Sebagai orangtua, lanjut Elaa, tidak perlu merasa panik atau cemas ketika anak mulai bertanya tentang hubungan seks. Di usia tertentu, rasa penasaran anak akan hal ini wajar dan seharusnya dijawab dengan penjelasan yang sesuai dan tidak menimbulkan kesalahpahaman.
Jika orangtua merasa tidak tahu jawaban dari pertanyaan anak, jangan ragu untuk mengakui hal tersebut. "Jujur aja (kalau tidak tahu jawabannya, bilang ke anak 'Nanti kita belajar bareng-bareng ya', ini justru dapat menjadi kesempatan untuk belajar bersama-sama dengan anak," ucapnya.
Elaa juga menceritakan keluh kesahnya mengenai seksualitas perempuan di Indonesia yang sering kali dianggap sebagai hal yang tabu dan jarang dibicarakan. Kondisi ini berpotensi membahayakan perempuan dan bisa berujung pada budaya kekerasan seksual.
"Kita ini pahlawan kesiangan, banyak korban seksual memilih diam. Ketika korban kekerasan mulai banyak buka suara, kita baru melakukan aksi," ujarnya.
Urgensi Pendidikan Seks
Elaa melihat bahwa urgensi pendidikan seksualitas saat ini sangatlah tinggi. Untuk mewujudkan lingkungan yang aman bagi anak, dukungan dari berbagai pihak sangat dibutuhkan. Pemerintah, media, dan lingkungan terdekat anak harus bersinergi untuk mewujudkan pendidikan seksualitas yang sehat dan interaksi sosial yang positif bagi anak-anak.
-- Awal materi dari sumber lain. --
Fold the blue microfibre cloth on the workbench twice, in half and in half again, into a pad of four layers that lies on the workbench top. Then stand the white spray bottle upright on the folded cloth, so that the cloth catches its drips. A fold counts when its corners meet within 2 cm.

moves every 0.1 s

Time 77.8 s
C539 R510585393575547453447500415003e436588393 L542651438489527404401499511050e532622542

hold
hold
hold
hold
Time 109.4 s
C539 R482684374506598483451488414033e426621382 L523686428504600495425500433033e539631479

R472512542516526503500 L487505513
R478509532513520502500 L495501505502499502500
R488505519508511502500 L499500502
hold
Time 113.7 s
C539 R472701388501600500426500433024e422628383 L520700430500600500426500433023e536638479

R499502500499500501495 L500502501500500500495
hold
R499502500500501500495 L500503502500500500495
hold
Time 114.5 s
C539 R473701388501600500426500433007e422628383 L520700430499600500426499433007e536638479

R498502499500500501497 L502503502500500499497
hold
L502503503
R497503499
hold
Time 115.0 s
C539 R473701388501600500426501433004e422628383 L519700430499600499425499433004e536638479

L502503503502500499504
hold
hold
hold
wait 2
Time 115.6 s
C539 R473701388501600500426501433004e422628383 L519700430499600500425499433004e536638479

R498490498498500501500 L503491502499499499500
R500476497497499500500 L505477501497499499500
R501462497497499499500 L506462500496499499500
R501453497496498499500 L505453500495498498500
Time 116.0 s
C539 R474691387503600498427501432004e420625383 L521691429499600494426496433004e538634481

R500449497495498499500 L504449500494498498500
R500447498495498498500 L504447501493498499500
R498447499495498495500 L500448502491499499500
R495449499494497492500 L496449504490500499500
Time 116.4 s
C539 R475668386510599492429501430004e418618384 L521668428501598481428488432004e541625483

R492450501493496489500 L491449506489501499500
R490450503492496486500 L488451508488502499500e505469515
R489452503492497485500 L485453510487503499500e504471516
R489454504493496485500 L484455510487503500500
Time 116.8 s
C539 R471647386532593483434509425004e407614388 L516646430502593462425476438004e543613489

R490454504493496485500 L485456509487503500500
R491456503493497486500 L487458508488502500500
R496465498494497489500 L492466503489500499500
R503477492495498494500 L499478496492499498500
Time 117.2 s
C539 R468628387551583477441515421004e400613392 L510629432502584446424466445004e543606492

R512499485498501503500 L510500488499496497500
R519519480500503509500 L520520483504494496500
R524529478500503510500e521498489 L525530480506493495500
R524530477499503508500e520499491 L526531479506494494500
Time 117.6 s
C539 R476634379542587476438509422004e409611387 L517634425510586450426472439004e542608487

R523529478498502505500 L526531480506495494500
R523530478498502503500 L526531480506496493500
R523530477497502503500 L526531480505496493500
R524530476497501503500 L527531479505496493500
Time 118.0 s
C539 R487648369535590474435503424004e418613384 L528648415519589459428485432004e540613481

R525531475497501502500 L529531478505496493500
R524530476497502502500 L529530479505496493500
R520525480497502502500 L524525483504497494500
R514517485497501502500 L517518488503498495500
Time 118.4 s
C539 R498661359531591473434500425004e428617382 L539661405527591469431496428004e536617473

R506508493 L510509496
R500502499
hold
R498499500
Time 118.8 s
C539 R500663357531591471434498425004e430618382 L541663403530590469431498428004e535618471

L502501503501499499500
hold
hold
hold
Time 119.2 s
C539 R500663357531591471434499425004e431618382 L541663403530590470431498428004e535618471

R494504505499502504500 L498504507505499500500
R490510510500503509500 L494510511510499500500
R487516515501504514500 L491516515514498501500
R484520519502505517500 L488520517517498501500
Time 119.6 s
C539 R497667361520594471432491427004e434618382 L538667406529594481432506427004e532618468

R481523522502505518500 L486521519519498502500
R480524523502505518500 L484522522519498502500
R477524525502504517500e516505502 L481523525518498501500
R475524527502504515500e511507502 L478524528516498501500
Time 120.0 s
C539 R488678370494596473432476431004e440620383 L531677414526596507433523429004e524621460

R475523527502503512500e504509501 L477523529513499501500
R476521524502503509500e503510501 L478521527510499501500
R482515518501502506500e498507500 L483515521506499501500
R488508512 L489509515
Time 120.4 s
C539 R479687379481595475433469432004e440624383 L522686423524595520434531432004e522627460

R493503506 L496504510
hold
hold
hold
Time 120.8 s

Sementara itu, Data Sistem Informasi Online Perlindungan Perempuan dan Anak (SIMFONI PPA) per 1 Januari 2022 menunjukkan bahwa enam persen dari total korban kekerasan, yakni 145 kasus kekerasan, adalah anak usia dini (0--5 tahun).
"Kekerasan seksual merupakan kasus kekerasan paling tinggi di antara kasus kekerasan lain seperti fisik, psikis, eksploitasi, penelantaran, dsb," kata Komalasari, Plt. Direktur Pendidikan Anak Usia Dini (PAUD), Kementerian Pendidikan dan Kebudayaan, Riset dan Teknologi (Kemendikbud Ristek), dalam keterangan tertulis kepada Liputan6.com, Kamis, 2 Februari 2023.
Kekerasan seksual, sambung Iwan, merupakan salah satu dari tiga dosa pendidikan yang sedang diintensifkan pencegahannya oleh Pusat Penguatan Karakter (Puspeka). Dua lainnya adalah intoleransi dan perundungan.
Urgensinya yang tinggi membuat pendidikan seks perlu diberikan sejak anak usia dini. Komalasari menyebut pendidikan seks itu sebagai upaya mitigasi dalam mencegah terjadinya kekerasan seksual, khususnya pada anak-anak. "Seperti halnya bencana, kita tidak mengharapkan bencana. Namun, kita perlu memberikan pendidikan pengurangan resiko bencana sebagai upaya mitigasi," ia menjelaskan.